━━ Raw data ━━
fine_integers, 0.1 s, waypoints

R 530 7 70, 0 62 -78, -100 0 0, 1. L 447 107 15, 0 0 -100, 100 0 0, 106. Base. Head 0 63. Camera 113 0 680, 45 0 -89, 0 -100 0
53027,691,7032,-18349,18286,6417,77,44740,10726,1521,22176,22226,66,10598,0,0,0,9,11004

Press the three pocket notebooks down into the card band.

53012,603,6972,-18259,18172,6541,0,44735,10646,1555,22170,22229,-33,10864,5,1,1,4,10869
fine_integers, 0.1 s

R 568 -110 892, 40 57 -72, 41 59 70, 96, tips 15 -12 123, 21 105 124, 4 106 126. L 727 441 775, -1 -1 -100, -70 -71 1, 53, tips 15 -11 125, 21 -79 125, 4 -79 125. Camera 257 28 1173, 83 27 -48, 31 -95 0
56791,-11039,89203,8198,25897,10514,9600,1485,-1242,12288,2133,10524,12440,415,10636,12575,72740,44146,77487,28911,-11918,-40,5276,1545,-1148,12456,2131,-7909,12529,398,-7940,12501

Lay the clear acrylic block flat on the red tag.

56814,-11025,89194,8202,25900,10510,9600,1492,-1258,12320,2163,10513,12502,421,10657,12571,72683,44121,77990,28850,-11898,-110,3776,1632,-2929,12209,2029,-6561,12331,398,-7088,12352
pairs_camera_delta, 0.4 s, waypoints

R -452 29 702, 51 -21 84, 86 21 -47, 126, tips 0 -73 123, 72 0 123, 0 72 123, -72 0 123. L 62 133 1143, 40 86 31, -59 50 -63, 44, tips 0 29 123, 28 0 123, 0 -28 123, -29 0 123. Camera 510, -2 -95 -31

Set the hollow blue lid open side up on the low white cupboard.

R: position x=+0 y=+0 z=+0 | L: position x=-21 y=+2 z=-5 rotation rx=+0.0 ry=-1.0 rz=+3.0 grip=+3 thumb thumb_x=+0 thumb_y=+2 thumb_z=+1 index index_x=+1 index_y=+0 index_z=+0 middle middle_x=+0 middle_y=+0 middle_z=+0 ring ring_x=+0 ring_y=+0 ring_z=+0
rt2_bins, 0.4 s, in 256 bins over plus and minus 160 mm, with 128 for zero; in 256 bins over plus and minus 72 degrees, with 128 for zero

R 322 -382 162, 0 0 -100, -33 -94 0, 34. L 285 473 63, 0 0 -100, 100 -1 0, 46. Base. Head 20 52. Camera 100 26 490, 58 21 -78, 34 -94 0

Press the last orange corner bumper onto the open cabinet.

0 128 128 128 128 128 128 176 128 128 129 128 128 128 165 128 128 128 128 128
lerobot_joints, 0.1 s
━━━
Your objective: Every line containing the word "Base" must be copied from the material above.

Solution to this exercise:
R 530 7 70, 0 62 -78, -100 0 0, 1. L 447 107 15, 0 0 -100, 100 0 0, 106. Base. Head 0 63. Camera 113 0 680, 45 0 -89, 0 -100 0
R 322 -382 162, 0 0 -100, -33 -94 0, 34. L 285 473 63, 0 0 -100, 100 -1 0, 46. Base. Head 20 52. Camera 100 26 490, 58 21 -78, 34 -94 0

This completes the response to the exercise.